Analysing Subscriptions with Tree Models

Tree Model #1

Tree Model on Train Sample
## Confusion Matrix and Statistics
## 
##           Reference
## Prediction     0     1
##          0 28085  2147
##          1   877  1565
##                                           
##                Accuracy : 0.9074          
##                  95% CI : (0.9043, 0.9106)
##     No Information Rate : 0.8864          
##     P-Value [Acc > NIR] : < 2.2e-16       
##                                           
##                   Kappa : 0.4599          
##                                           
##  Mcnemar's Test P-Value : < 2.2e-16       
##                                           
##               Precision : 0.64087         
##                  Recall : 0.42161         
##                      F1 : 0.50861         
##              Prevalence : 0.11361         
##          Detection Rate : 0.04790         
##    Detection Prevalence : 0.07474         
##       Balanced Accuracy : 0.69566         
##                                           
##        'Positive' Class : 1               
## 
  • Accuracy is really high. Almost 91% of our clients were correctly assigned to the classes: subscribers and non-subscribers.

Next, let’s do a closer analysis of positives and negatives to gain more insight into our model’s performance.

  • Out of 28962 non-subscribers, almost 97% of clients were correctly identified, which is really high.
  • Out of 3712 subscibers, only 42% were correctly defined, which is the field which should be improved.
Tree Model on Test Sample

It is time to find out, how our model will perform on the test sample.

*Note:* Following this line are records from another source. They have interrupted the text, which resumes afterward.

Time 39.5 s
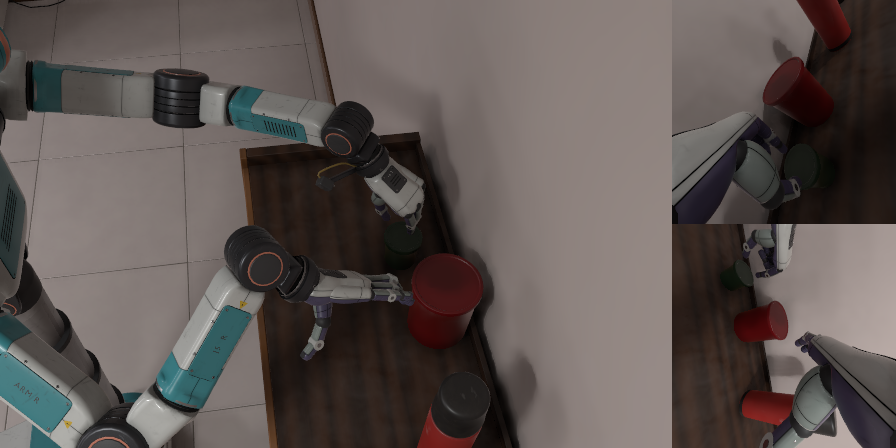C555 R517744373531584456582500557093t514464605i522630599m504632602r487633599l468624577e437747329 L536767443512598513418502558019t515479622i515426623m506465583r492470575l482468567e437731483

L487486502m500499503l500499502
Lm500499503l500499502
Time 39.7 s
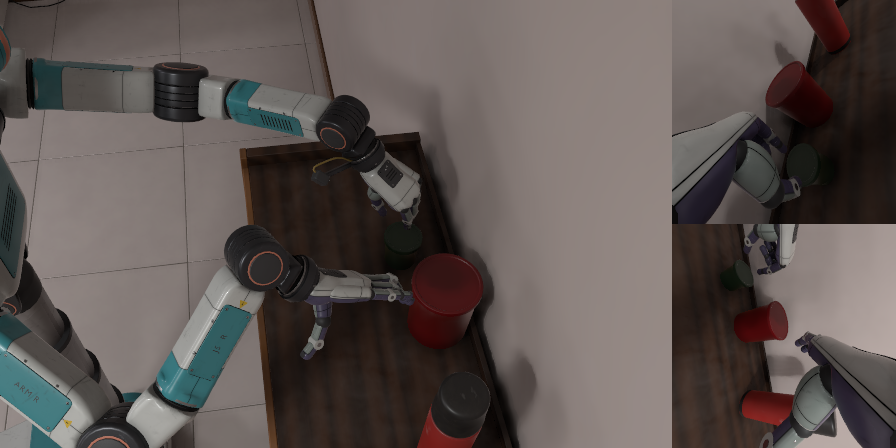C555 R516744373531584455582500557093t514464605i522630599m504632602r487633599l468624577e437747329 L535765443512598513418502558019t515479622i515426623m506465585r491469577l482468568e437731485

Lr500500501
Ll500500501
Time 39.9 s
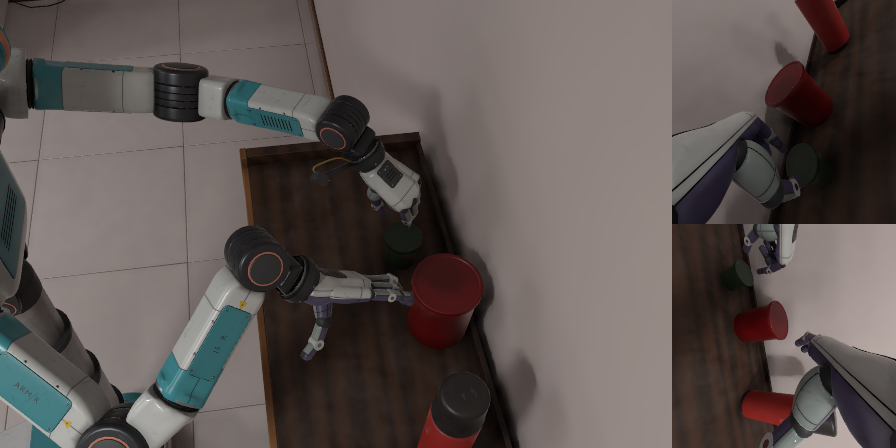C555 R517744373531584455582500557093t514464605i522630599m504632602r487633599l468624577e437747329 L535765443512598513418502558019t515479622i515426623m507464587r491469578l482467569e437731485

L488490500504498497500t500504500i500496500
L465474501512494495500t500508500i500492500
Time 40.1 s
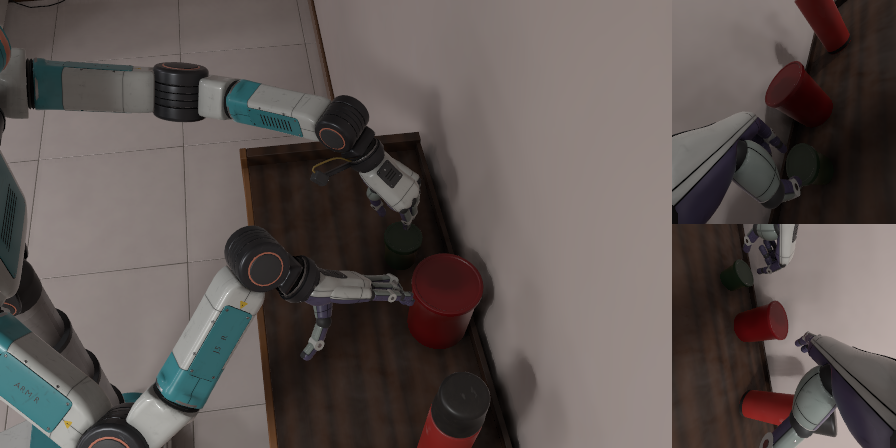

## Confusion Matrix and Statistics
## 
##           Reference
## Prediction    0    1
##          0 7030  541
##          1  210  386
##                                           
##                Accuracy : 0.908           
##                  95% CI : (0.9016, 0.9142)
##     No Information Rate : 0.8865          
##     P-Value [Acc > NIR] : 1.475e-10       
##                                           
##                   Kappa : 0.4588          
##                                           
##  Mcnemar's Test P-Value : < 2.2e-16       
##                                           
##               Precision : 0.64765         
##                  Recall : 0.41640         
##                      F1 : 0.50689         
##              Prevalence : 0.11351         
##          Detection Rate : 0.04726         
##    Detection Prevalence : 0.07298         
##       Balanced Accuracy : 0.69370         
##                                           
##        'Positive' Class : 1               
## 
  • Accuracy has not dramatically changed and almost 91% of our clients are still correctly classified.

Again, we should have a closer look at positives and negatives to draw conclusions.

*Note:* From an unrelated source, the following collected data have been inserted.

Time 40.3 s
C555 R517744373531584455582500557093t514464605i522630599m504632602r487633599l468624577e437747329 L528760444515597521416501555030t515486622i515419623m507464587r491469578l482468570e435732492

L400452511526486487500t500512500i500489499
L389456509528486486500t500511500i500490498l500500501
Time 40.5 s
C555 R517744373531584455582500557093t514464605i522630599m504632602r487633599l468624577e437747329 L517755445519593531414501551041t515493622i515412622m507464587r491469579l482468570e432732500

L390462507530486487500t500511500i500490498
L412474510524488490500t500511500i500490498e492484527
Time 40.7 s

  • Out of 7240 non-subscribers, we still have almost 97% correctly classified clients.
  • Out of 927 subscibers, only 41% were correctly defined, which is the field which should be improved.

Resampling

We know that classes are imbalanced (4639 subscribers vs. 36202 non-subscribers). When there are strongly imbalanced classes, the cost of error on a large class is more expensive than on the small one, so the model is retrained towards the larger class. And we actually saw this from analysing tree model, since our it works well with prediction of non-subscribers (the larger class) and work awfully with prediction of subscribers (the smaller class). Therefore, we are to go with resampling to fix this.

SMOTE on Train
## Confusion Matrix and Statistics
## 
##           Reference
## Prediction     0     1
##          0 25414   640
##          1  3548  3072
##                                           
##                Accuracy : 0.8718          
##                  95% CI : (0.8682, 0.8754)
##     No Information Rate : 0.8864          
##     P-Value [Acc > NIR] : 1               
##                                           
##                   Kappa : 0.5256          
##                                           
##  Mcnemar's Test P-Value : <2e-16          
##                                           
##               Precision : 0.46405         
##                  Recall : 0.82759         
##                      F1 : 0.59466         
##              Prevalence : 0.11361         
##          Detection Rate : 0.09402         
##    Detection Prevalence : 0.20261         
##       Balanced Accuracy : 0.85254         
##                                           
##        'Positive' Class : 1               
## 
  • Accuracy has been lowered, but still remains high enough. For now, 87% of our clients were correctly assigned to the classes: subscribers and non-subscribers.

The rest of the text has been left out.